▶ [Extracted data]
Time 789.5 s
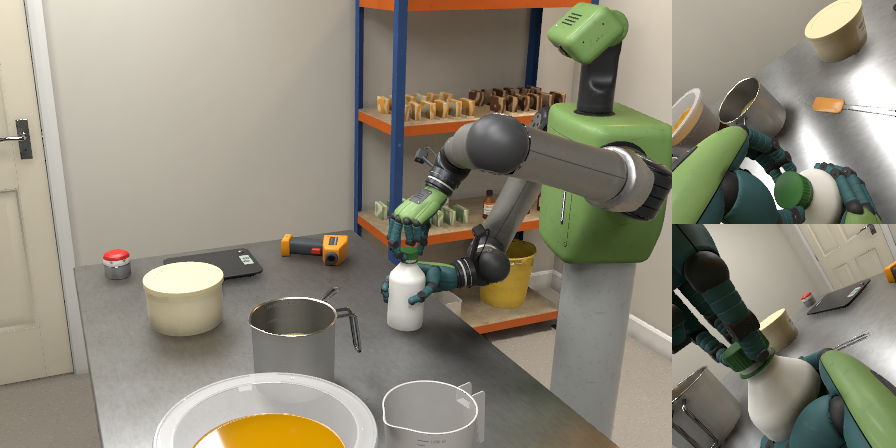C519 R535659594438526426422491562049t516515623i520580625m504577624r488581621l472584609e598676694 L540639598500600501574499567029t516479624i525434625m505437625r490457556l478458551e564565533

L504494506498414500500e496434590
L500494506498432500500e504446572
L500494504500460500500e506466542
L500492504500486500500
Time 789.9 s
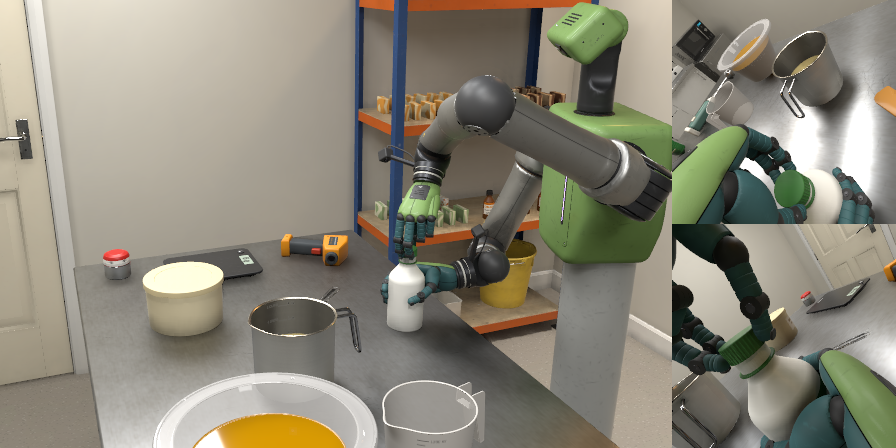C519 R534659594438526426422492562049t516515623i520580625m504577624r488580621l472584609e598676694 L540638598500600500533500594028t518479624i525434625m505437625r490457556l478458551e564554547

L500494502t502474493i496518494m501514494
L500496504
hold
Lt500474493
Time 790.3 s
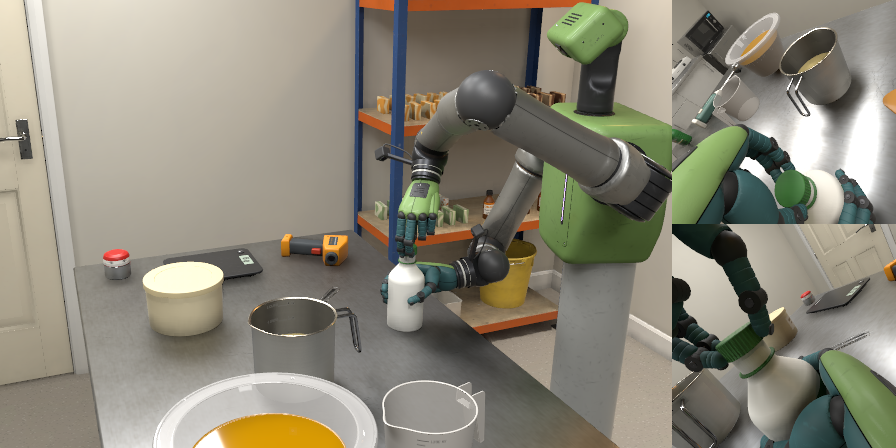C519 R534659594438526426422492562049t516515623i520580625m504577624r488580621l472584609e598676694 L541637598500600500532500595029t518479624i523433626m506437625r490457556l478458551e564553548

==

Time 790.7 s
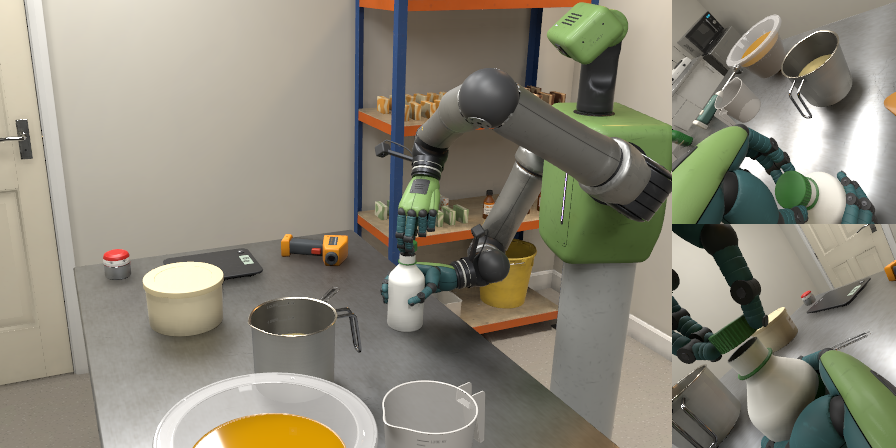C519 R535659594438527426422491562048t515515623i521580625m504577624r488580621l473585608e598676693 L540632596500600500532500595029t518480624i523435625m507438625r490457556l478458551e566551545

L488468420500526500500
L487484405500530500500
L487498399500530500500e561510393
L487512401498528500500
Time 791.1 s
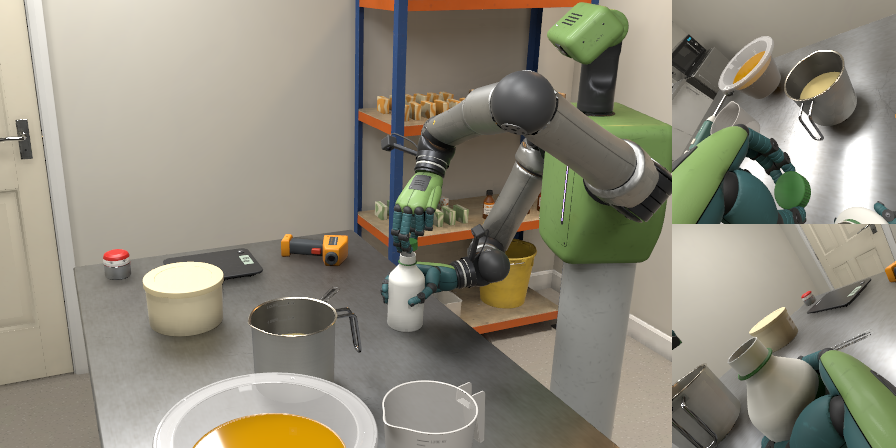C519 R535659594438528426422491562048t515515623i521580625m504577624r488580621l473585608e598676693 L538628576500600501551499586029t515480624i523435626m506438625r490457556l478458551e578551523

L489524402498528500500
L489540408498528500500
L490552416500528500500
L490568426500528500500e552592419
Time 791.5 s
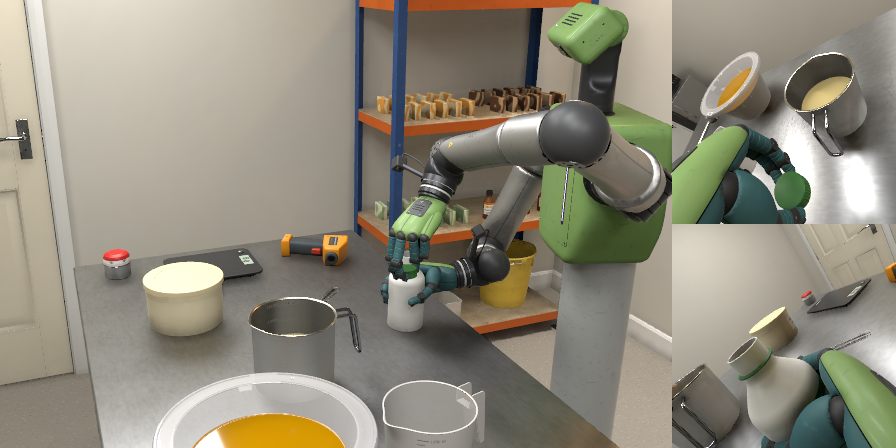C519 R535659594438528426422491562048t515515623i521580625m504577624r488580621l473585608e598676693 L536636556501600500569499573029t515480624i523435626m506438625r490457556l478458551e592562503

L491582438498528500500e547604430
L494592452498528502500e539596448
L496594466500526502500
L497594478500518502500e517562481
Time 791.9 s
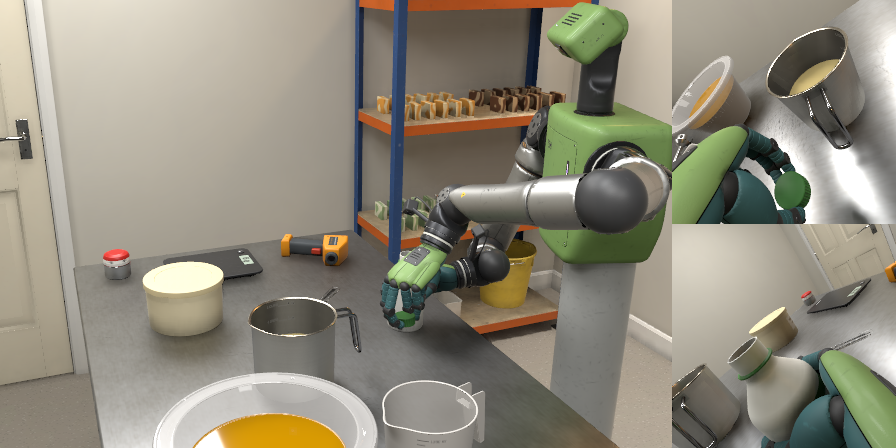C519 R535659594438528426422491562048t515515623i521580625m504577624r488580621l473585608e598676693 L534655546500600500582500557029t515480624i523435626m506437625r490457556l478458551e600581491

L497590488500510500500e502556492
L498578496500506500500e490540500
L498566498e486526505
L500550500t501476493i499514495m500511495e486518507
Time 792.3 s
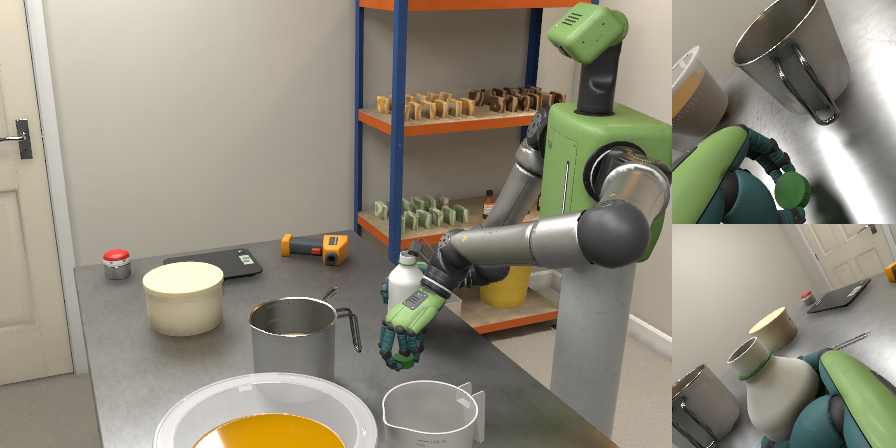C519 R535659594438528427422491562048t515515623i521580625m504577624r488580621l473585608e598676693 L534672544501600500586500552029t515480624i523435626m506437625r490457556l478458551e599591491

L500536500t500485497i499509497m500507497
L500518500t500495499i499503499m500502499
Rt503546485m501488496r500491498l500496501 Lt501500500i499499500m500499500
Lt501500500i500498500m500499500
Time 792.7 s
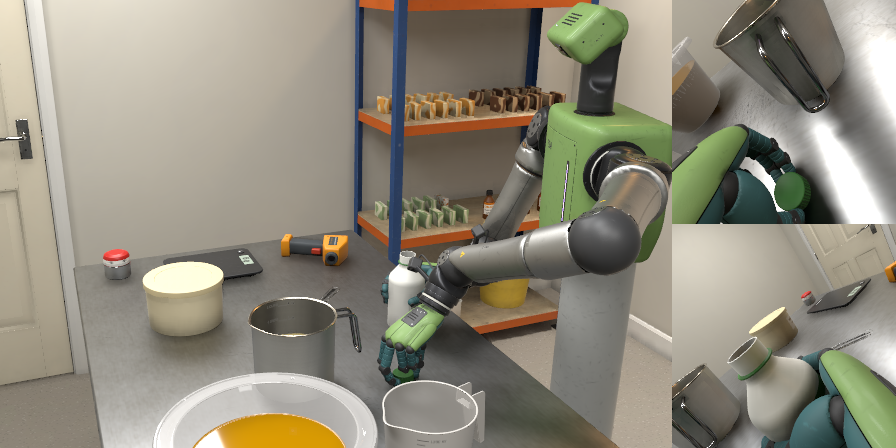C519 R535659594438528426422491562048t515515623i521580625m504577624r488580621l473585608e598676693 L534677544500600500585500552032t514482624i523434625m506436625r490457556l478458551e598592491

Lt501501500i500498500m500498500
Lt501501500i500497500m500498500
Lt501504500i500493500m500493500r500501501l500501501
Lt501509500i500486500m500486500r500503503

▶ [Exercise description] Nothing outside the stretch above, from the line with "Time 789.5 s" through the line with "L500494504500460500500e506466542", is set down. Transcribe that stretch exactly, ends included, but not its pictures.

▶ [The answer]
Time 789.5 s
C519 R535659594438526426422491562049t516515623i520580625m504577624r488581621l472584609e598676694 L540639598500600501574499567029t516479624i525434625m505437625r490457556l478458551e564565533

L504494506498414500500e496434590
L500494506498432500500e504446572
L500494504500460500500e506466542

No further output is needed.